In this way, the life of a book is contingent on its story. The life of a book is contingent on its story; the life of the means is contingent on its end; the life of the machine is contingent on its goal; the life of the body (as we know and treat it) is contingent on its soul. The cosmic breath of life (so to speak) is the breath of the soul into the body that delivers our finitude over to the infinite. This is what is alluded to in the allegory of Genesis, before the fall: “the LORD God formed the man of dust from the ground and breathed into his nostrils the breath of life, and the man became a living creature”. Without the breath of subjectivity that penetrates the material flesh with infinitude, the flesh would be lifeless, for it would be without meaning; not only that, meaning itself would be without meaning.

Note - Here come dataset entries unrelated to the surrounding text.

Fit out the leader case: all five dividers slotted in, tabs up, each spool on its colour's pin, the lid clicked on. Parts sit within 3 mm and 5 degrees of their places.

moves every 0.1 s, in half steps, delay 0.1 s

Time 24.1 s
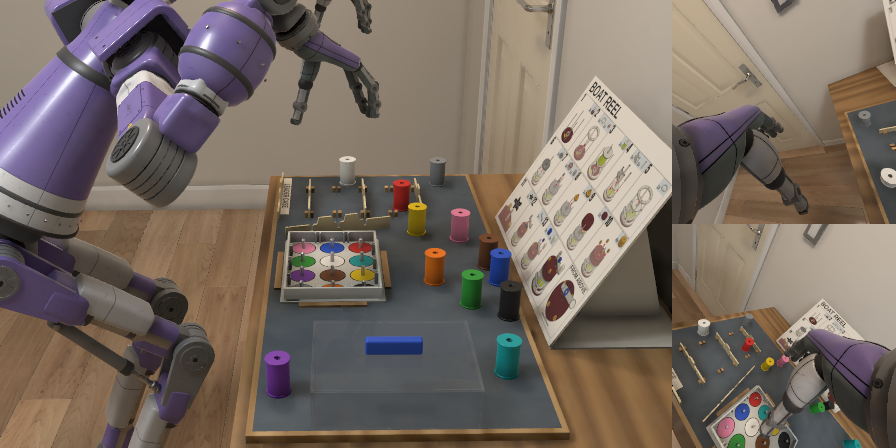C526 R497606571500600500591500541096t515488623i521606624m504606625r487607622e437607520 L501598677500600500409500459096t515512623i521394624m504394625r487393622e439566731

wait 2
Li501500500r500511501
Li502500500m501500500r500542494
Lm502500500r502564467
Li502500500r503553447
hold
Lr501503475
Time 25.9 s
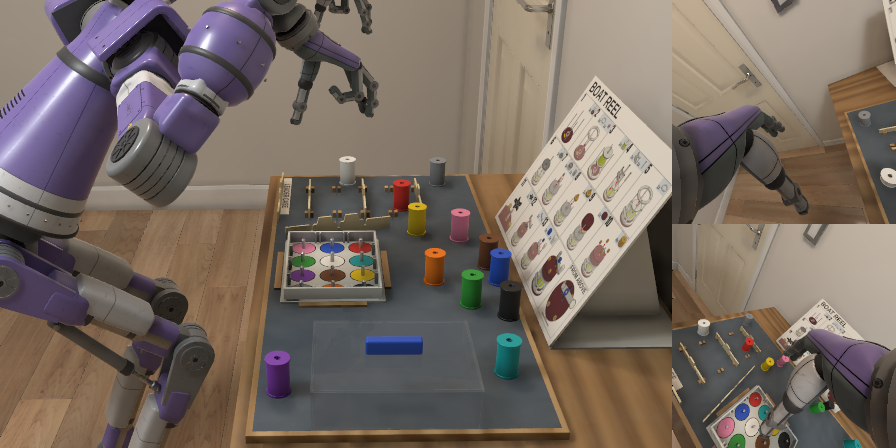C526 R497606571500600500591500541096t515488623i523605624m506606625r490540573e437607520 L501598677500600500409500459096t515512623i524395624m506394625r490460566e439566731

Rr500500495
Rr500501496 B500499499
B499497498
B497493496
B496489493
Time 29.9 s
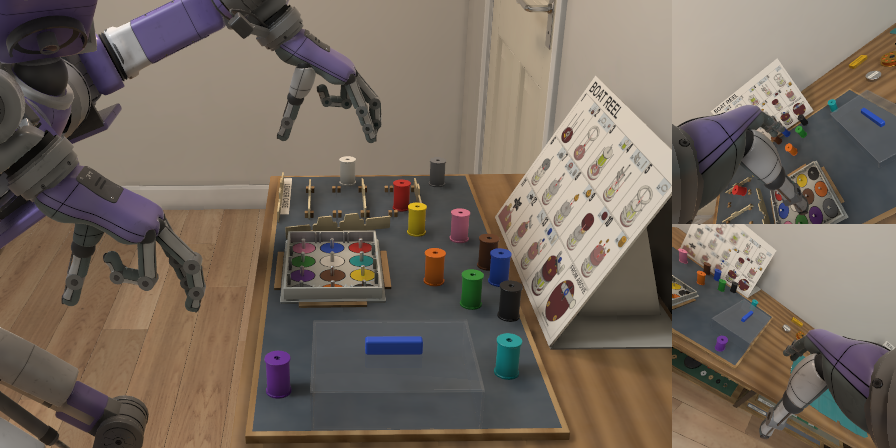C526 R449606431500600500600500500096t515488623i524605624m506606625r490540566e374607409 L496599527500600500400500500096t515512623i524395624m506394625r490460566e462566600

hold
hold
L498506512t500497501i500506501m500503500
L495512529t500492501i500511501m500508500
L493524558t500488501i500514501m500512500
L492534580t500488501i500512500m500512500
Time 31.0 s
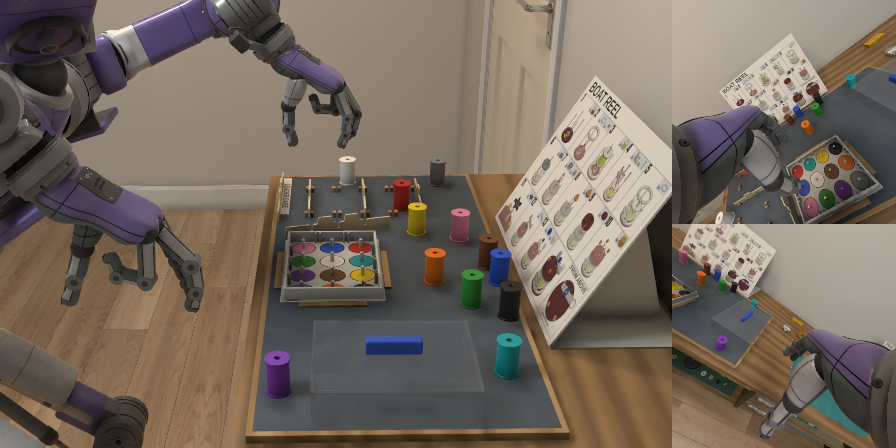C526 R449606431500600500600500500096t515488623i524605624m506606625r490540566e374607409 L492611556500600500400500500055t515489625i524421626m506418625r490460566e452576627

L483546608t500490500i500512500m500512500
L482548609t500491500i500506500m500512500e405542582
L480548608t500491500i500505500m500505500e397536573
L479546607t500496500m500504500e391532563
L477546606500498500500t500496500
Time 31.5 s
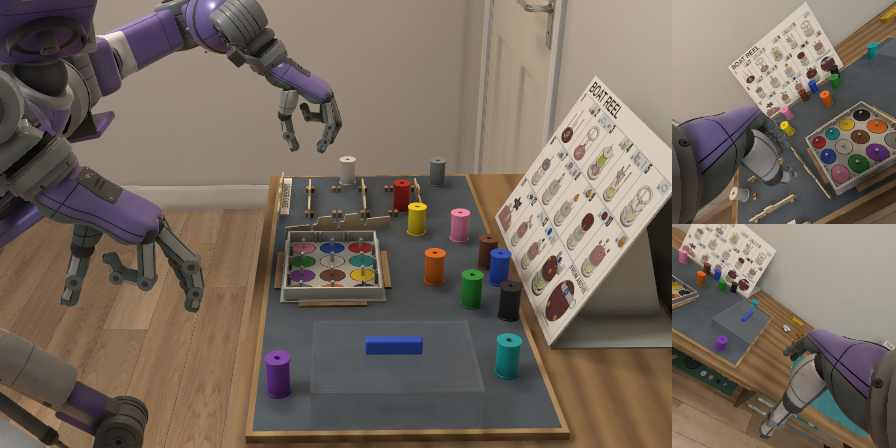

Now, to leap an absurd way further, what if there was a book without a story? What if there was a human being without the eternal and infinite, without meaning nor the compulsion to meaning; in other words, without a soul? Now, this is a terribly hard thought to think, even conceptually. The infinite is so formative to our being that it is impossible to imagine a fully finite existence without undoing our own minds. Without the infinite, we would be another creature entirely, quite inhuman, quite unimaginable to ourselves. What is a body without a soul? What is a human being without a possibility for meaning? A pure object, a pure flesh; a means without an ends, a machine without a goal. Of course, still at the end of the day, it is only an end-less means and a goal-less machine insofar as it is posed by the inundated subject to whom such problems amount to anything at all. Whereas the object on the other hand persists in time lifelessly, like a rock on a mountain, or a blade of grass on farmland, possessing not even the slightest note of an eternal awareness to wait to be kicked or eaten. But the subject penetrates the object, injecting its own infinite viewpoint into it—though he or she remains persistent in immediate time, is given over unwittingly to mediate all of time. Case in point, humans are the only ones who proactively wait to die. All of this goes to say just one thing. I have said it before, and I will continue to say it. We are eternal beings.